Something the author didn't touch on specifically is the limit on languages at Google. When I left the officially supported languages were Java, C++, Python, and Go. That limited the scope of CI/CD, tracing and monitoring, and debugging to something tractable for the developer tools teams. It also made it tractable for SRE teams to be able to engage with new product teams without having to learn a whole new language.

A really useful thing my team did (and I think it was a moderately successful trend on other SRE teams) was to role play recent outages. The oncall who had seen a particularly interesting outage would DM using the graphs, error messages, and logs they encountered when debugging a alert for a chosen victim (ahem, role-player) who would have to choose which graphs, dashboards, and logs to look at and which remediation actions to take to track down and fix the actual problem. It was perfect for building metis since it was done in a team setting so everyone benefited from the insights into the system architecture and behavior and the role-player learned practical oncall skills. Things like escalating to other teams and running incident management were built into the RP.


Python is “supported” but if you want to write a new program in Python you need approval from the area tech lead ¯\_(ツ)_/¯

This is such a great idea. I struggle to see it being adopted at my current, OKR driven organization where literally any work is debated until death lol.

The author touches on knowledge management, which is one of the most interesting subjects I was able to study at uni (part of CS/SS). A kind of analogy to the techne/metis is the concept of explicit and implicit knowledge.

We codify knowledge or information into explicit knowledge such as documentation, expert systems or design. Not all knowledge lends itself to this.

Implicit knowledge is that which often require experience and learning by doing. It is hard to capture explicitly. On the one hand because the skilled individual might be unaware of the skill in action, on the other they may be unable to express it.

Various hacks are then tried to pry this valuable asset out into the open, so it can be recorded on a corporate wiki.


My (admittedly limited) experience is that systems aren't maintainable except by people that are very familiar with them. The basic principles of the SRE don't ignore that, they embrace it. Rather than trying to manage a system from the top, they encourage the admin to delve in and craft it themselves. By bringing infrastructure close to the users of that infrastructure, everyone gets a chance to gain hands on knowledge. Is that how it actually turns out? Maybe, maybe not.

> systems aren't maintainable except by people that are very familiar with them.

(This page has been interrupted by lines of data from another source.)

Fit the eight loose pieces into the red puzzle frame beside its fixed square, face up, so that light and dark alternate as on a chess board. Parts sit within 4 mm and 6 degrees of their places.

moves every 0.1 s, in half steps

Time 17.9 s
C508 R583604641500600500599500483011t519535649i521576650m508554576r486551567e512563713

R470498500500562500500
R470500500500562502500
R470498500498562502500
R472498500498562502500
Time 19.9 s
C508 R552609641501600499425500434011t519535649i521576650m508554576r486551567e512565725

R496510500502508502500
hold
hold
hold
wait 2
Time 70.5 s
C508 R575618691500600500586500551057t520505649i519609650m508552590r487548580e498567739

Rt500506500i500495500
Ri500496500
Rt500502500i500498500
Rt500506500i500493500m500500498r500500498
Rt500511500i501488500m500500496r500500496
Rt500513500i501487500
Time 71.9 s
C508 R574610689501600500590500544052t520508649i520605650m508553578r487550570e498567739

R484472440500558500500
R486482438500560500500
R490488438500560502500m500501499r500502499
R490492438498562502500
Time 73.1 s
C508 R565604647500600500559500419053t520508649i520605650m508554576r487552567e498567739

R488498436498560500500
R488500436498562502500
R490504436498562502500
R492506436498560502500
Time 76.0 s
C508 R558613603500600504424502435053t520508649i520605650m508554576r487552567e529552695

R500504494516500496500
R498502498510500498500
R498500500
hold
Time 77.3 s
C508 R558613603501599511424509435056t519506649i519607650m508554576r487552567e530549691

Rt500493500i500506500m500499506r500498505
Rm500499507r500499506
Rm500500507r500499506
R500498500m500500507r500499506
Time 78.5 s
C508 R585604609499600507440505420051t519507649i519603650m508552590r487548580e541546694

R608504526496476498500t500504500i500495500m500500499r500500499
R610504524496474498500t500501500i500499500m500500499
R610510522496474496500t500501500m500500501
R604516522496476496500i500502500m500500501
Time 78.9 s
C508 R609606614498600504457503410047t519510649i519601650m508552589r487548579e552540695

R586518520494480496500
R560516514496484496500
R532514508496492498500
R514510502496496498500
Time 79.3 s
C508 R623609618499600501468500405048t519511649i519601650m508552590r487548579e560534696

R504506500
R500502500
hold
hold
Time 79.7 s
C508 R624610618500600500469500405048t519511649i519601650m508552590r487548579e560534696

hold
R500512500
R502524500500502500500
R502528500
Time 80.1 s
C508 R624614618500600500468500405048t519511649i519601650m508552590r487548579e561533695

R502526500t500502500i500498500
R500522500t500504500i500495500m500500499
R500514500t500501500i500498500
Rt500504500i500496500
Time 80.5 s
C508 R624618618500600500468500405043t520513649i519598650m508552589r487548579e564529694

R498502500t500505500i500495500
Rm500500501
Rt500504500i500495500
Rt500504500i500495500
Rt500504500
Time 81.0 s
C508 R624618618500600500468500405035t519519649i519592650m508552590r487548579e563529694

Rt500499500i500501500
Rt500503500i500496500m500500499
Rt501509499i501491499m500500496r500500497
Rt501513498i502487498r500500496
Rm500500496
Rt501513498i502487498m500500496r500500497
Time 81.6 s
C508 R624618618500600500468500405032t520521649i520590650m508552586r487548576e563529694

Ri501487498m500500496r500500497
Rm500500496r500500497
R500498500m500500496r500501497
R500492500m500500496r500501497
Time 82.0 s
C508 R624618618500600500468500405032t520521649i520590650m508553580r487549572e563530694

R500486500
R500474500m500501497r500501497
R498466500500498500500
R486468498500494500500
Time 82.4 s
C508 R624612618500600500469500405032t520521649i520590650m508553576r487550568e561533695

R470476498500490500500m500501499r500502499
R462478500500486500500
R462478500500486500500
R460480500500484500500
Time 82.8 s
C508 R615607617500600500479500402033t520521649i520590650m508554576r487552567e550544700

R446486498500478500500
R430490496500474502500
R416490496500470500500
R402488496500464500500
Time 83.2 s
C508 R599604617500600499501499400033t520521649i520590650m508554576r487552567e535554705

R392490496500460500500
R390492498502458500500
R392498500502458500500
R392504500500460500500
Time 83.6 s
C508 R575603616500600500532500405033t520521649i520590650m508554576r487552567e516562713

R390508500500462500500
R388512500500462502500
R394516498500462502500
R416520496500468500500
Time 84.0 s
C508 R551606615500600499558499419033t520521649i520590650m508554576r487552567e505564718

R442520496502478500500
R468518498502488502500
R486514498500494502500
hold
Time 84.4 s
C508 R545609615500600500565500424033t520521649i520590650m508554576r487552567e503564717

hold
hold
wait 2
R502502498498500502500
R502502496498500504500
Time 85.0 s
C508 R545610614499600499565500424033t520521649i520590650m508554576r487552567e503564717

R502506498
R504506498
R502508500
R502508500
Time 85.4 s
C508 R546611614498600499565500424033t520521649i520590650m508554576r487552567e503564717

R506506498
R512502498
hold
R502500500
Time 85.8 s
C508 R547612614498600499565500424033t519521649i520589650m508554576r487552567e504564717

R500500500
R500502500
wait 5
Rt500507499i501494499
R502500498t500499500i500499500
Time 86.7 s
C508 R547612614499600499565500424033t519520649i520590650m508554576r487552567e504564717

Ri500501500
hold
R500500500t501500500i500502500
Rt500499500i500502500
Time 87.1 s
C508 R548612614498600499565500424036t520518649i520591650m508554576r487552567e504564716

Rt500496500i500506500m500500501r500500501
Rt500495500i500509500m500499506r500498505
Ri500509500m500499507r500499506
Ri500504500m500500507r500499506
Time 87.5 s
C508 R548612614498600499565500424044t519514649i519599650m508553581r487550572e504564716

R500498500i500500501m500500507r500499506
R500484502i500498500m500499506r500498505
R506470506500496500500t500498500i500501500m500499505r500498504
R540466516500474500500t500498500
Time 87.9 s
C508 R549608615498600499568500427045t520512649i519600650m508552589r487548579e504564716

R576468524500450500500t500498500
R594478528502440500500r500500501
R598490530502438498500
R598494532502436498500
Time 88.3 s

I think that a consequence of "two sorts of knowledge: techne and metis" is that standardisation is good, but it only gets you so far. Past that point, you need to be familiar with the system.

This should not devalue our efforts to standardise, e.g. get systems to all log to the same aggregator, and emit the same basic stats, agree on naming and forwarding of correlation ids that will allow us to cross-reference related log entries.

But we should also recognise that those efforts will never cover everything.

e.g. If I changed over to working on an unfamiliar system in the same organisation, I would know where it should be logging to, what the field naming and general structure of those log entries should be, but I would not not know what healthy operation should look like in those logs.


The author makes Kubernetes sound like it's a technocratic regime controlled by a political class of anyone who's ever held the title SRE at Google. They do control the means of production. Me however, I'm just a member of the typing pool.

Perhaps everyone who was ever an SRE at Google added one new configuration option to Kubernetes, and that's how it ended up this way.

You joke but thats what happened with Tensorflow at Google. Everyone wanted a "contributed to tensorflow" on their resume

Well I think what they wanted was for their work to be used. It was a great big bag of things.

Poor Corbusier, getting blamed for the architectural errors of Mies van der Rohe's sadly untalented copy cats, pseudo-intellectual ideologues, and greedy developers.

For the record, Corbusier's Ville Radieuse (Radiant City) predates the Cold War by a rather hot World War II (1930). Interestingly enough, it was a very Googly impulse -- "organize all the world's" bipeds -- that motivated the relatively young control freak aka architect. After WWII, Corbu mellowed. And his collective residential structures, Unité d'habitation, were the result of his synthesis of a generative measuring system and modularity. OP and fellow SREs have quite a lot to learn from the mature thoughts of Le Corbusier.

Over here in America, we had our own native genius, Frank Lloyd Wright, who devised his vision of an urbanism for a democracy - The Broadacre City:

https://franklloydwright.org/revisiting-frank-lloyd-wrights-...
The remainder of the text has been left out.